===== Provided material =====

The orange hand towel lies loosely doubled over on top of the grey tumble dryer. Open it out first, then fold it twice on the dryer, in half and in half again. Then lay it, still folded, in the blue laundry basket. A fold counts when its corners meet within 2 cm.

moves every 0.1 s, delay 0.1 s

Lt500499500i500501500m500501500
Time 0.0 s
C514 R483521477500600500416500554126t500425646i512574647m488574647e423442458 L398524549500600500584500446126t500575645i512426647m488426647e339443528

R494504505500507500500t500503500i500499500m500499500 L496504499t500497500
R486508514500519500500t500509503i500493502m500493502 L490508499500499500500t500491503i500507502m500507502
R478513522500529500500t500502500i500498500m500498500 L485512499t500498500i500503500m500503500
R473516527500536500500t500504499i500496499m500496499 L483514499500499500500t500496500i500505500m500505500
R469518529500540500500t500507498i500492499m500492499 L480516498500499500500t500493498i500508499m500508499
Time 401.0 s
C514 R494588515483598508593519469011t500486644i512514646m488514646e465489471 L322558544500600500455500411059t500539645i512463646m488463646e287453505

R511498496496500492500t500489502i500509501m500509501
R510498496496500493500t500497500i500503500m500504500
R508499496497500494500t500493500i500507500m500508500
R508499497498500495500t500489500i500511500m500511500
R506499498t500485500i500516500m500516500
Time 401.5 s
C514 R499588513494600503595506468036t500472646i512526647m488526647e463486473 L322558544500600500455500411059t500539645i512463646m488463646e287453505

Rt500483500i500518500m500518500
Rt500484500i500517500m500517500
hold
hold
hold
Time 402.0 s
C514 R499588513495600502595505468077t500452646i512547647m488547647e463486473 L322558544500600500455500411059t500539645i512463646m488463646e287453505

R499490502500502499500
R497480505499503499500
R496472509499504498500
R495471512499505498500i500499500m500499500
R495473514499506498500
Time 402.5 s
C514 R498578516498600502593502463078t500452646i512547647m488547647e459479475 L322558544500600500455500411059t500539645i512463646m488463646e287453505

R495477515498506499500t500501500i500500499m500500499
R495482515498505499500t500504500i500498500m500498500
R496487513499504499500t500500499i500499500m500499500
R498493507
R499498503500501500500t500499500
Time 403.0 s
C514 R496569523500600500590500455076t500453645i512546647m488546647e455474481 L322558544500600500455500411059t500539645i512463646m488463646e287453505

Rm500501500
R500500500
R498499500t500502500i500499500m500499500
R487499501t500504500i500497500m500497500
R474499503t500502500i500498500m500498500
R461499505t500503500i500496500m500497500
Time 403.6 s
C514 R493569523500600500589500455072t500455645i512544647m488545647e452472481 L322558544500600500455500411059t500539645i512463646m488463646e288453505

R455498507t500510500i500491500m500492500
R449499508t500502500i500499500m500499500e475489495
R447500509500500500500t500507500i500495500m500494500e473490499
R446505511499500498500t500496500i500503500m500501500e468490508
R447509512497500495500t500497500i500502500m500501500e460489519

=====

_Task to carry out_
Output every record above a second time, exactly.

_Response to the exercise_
The orange hand towel lies loosely doubled over on top of the grey tumble dryer. Open it out first, then fold it twice on the dryer, in half and in half again. Then lay it, still folded, in the blue laundry basket. A fold counts when its corners meet within 2 cm.

moves every 0.1 s, delay 0.1 s

Lt500499500i500501500m500501500
Time 0.0 s
C514 R483521477500600500416500554126t500425646i512574647m488574647e423442458 L398524549500600500584500446126t500575645i512426647m488426647e339443528

R494504505500507500500t500503500i500499500m500499500 L496504499t500497500
R486508514500519500500t500509503i500493502m500493502 L490508499500499500500t500491503i500507502m500507502
R478513522500529500500t500502500i500498500m500498500 L485512499t500498500i500503500m500503500
R473516527500536500500t500504499i500496499m500496499 L483514499500499500500t500496500i500505500m500505500
R469518529500540500500t500507498i500492499m500492499 L480516498500499500500t500493498i500508499m500508499
Time 401.0 s
C514 R494588515483598508593519469011t500486644i512514646m488514646e465489471 L322558544500600500455500411059t500539645i512463646m488463646e287453505

R511498496496500492500t500489502i500509501m500509501
R510498496496500493500t500497500i500503500m500504500
R508499496497500494500t500493500i500507500m500508500
R508499497498500495500t500489500i500511500m500511500
R506499498t500485500i500516500m500516500
Time 401.5 s
C514 R499588513494600503595506468036t500472646i512526647m488526647e463486473 L322558544500600500455500411059t500539645i512463646m488463646e287453505

Rt500483500i500518500m500518500
Rt500484500i500517500m500517500
hold
hold
hold
Time 402.0 s
C514 R499588513495600502595505468077t500452646i512547647m488547647e463486473 L322558544500600500455500411059t500539645i512463646m488463646e287453505

R499490502500502499500
R497480505499503499500
R496472509499504498500
R495471512499505498500i500499500m500499500
R495473514499506498500
Time 402.5 s
C514 R498578516498600502593502463078t500452646i512547647m488547647e459479475 L322558544500600500455500411059t500539645i512463646m488463646e287453505

R495477515498506499500t500501500i500500499m500500499
R495482515498505499500t500504500i500498500m500498500
R496487513499504499500t500500499i500499500m500499500
R498493507
R499498503500501500500t500499500
Time 403.0 s
C514 R496569523500600500590500455076t500453645i512546647m488546647e455474481 L322558544500600500455500411059t500539645i512463646m488463646e287453505

Rm500501500
R500500500
R498499500t500502500i500499500m500499500
R487499501t500504500i500497500m500497500
R474499503t500502500i500498500m500498500
R461499505t500503500i500496500m500497500
Time 403.6 s
C514 R493569523500600500589500455072t500455645i512544647m488545647e452472481 L322558544500600500455500411059t500539645i512463646m488463646e288453505

R455498507t500510500i500491500m500492500
R449499508t500502500i500499500m500499500e475489495
R447500509500500500500t500507500i500495500m500494500e473490499
R446505511499500498500t500496500i500503500m500501500e468490508
R447509512497500495500t500497500i500502500m500501500e460489519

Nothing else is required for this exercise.